Community for Creative Non-Violence
- Formation: 1970
- Purpose: Homeless shelter
- Headquarters: Washington, D.C., U.S.
- Region served: United States
- Executive Director: Rico Harris
- Main organ: Board of Directors
- Website: www.theccnv.org

= Community for Creative Non-Violence =

U.S. non-profit organization

The Community for Creative Non-Violence (CCNV) is a Washington, D.C.–based charity that provides services to the poor and homeless including food, shelter, clothing, medical care, case management, education and art programs.

==History==

In 1970, Father J. Edward Guinan and some graduates of George Washington University founded and opened the Community for Creative Non-Violence, a communal home in Washington, D.C., dedicated to social change. Father Guinan had written the Paulist Council to establish a planned community, based on a poor and simple alternative lifestyle of service to others. Father Jack Wintermyer eventually found them a House on 23rd Street where they created a community house. The early CCNV community relied heavily on George Washington University for people and resources. After the Paulist Fathers approved the community, Guinan was joined by six people from GWU.

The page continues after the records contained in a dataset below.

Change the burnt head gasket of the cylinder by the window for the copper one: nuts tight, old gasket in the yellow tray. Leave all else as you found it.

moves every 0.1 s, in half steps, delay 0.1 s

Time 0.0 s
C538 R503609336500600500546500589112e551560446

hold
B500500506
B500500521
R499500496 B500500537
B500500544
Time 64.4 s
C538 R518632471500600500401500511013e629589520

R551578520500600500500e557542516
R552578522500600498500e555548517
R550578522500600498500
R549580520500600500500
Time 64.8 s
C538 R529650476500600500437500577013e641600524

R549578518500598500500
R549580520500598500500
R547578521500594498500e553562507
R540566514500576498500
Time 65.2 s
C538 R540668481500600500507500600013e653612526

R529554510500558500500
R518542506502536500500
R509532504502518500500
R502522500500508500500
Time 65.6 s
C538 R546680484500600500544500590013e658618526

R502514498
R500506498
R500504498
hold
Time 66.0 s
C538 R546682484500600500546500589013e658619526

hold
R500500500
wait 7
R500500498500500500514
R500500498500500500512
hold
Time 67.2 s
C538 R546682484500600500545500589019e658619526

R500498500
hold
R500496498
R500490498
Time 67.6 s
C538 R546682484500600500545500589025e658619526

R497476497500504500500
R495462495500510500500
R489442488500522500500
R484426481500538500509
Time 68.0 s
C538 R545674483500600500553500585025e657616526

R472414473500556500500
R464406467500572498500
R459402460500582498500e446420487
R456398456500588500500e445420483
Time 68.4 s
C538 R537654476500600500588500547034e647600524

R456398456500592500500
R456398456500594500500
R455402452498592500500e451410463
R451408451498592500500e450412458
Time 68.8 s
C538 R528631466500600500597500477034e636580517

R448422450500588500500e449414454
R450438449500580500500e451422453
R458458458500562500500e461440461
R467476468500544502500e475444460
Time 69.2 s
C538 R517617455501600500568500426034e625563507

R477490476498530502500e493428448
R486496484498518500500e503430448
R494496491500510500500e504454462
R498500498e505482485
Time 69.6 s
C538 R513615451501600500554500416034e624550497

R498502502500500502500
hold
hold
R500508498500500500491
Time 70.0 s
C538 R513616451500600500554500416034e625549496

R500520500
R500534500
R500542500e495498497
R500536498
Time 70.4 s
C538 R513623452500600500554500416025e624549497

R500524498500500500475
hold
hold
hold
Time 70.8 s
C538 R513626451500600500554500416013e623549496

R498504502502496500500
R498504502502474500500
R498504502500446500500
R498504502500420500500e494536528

The community met at the Newman Center on GWU's campus and planned numerous protests. Guinan's statement of purpose at this time was "to resist the violent; to gather the gentle; to help free compassion and mercy and truth from the stockades of our empire."

Shortly after its founding, in 1972, the CCNV turned to running a soup kitchen near the White House, Zacchaeus Community Kitchen. In 1972 Mother Teresa—whom they did not know well because this happened seven years before the Nobel Prize, came with her friend Eileen Egan to serve the first bowls of soup when the kitchen opened, eating with the first guests. In 1973, the CCNV opened the Hospitality House providing medical facilities for the homeless. CCNV says they fed 200 to 300 homeless people a day, seven days a week.

In 1982, CCNV staged a protest in Lafayette Park across from the White House. The Department of Interior refused CCNV a permit to occupy Lafayette Park. The CCNV took it to court and lost on appeal. CCNV activists staged a homeless camp anyway and dubbed it "Reaganville". On Thanksgiving, 1982, six hundred homeless individuals arrived for a traditional dinner. CCNV continues to sponsor an annual Thanksgiving dinner for the homeless. The meal was first served in Lafayette Park, across from the White House, and later moved to the grounds of the U.S. Capitol.

Later, CCNV activists, headed by Mitch Snyder, entered and occupied an abandoned federal building and housed hundreds overnight while demanding that the government renovate the building. The Reagan administration agreed to lease the federal property to CCNV for $1 a year. On November 4, 1984, after Snyder fasted to draw attention to the plight of the homeless, President Ronald Reagan ordered the renovation of CCNV's shelter. A $14 million renovation was completed in 1988.